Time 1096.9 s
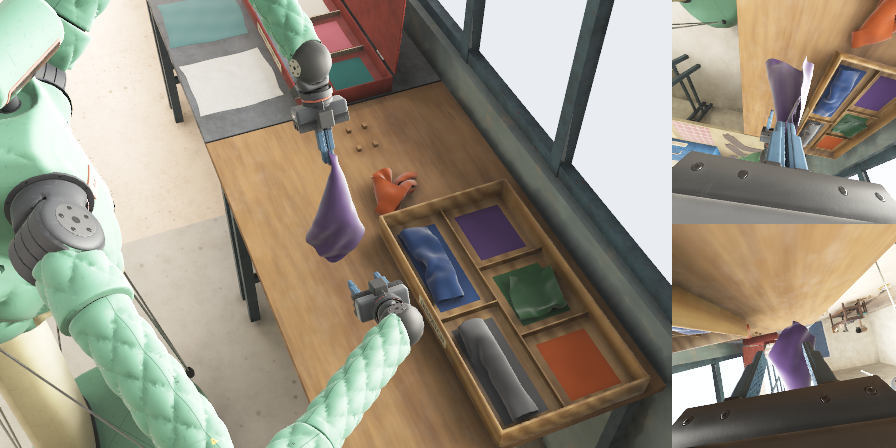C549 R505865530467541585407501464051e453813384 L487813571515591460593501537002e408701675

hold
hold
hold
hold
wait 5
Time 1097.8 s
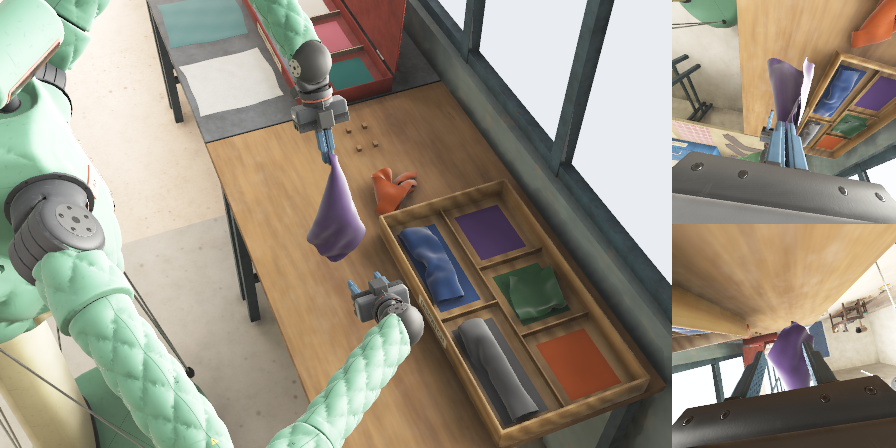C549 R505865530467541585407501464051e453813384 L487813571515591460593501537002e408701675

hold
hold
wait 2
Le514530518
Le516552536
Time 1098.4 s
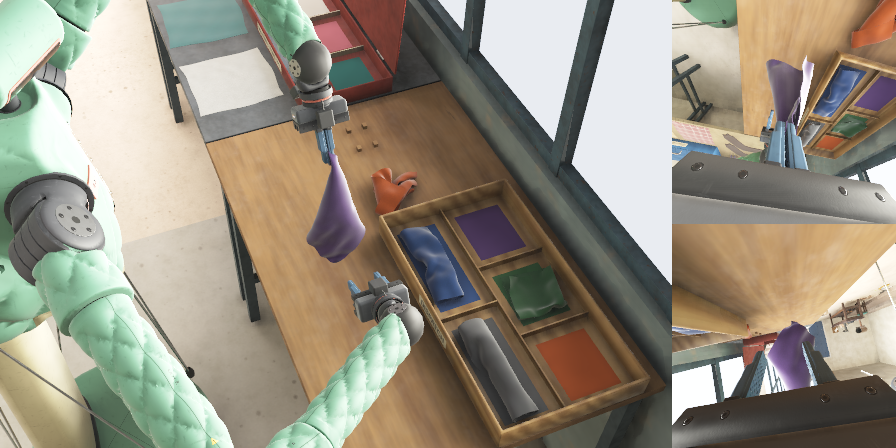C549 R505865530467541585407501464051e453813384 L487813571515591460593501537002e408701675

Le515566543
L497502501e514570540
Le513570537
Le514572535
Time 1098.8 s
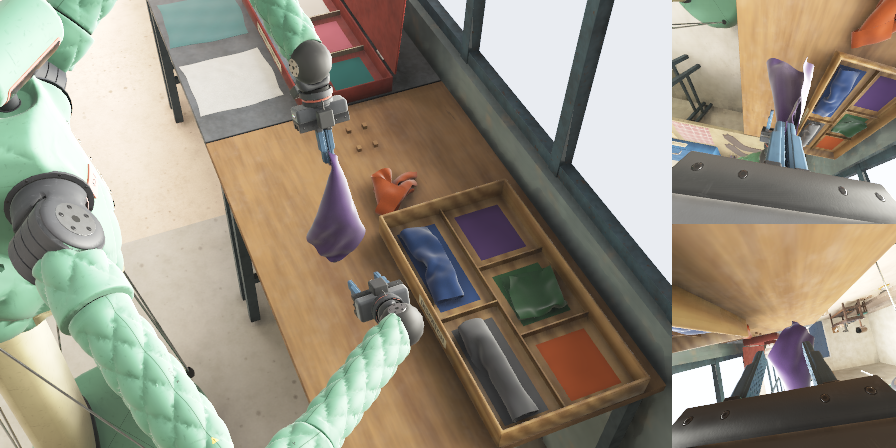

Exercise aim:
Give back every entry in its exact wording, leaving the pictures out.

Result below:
Time 1096.9 s
C549 R505865530467541585407501464051e453813384 L487813571515591460593501537002e408701675

hold
hold
hold
hold
wait 5
Time 1097.8 s
C549 R505865530467541585407501464051e453813384 L487813571515591460593501537002e408701675

hold
hold
wait 2
Le514530518
Le516552536
Time 1098.4 s
C549 R505865530467541585407501464051e453813384 L487813571515591460593501537002e408701675

Le515566543
L497502501e514570540
Le513570537
Le514572535
Time 1098.8 s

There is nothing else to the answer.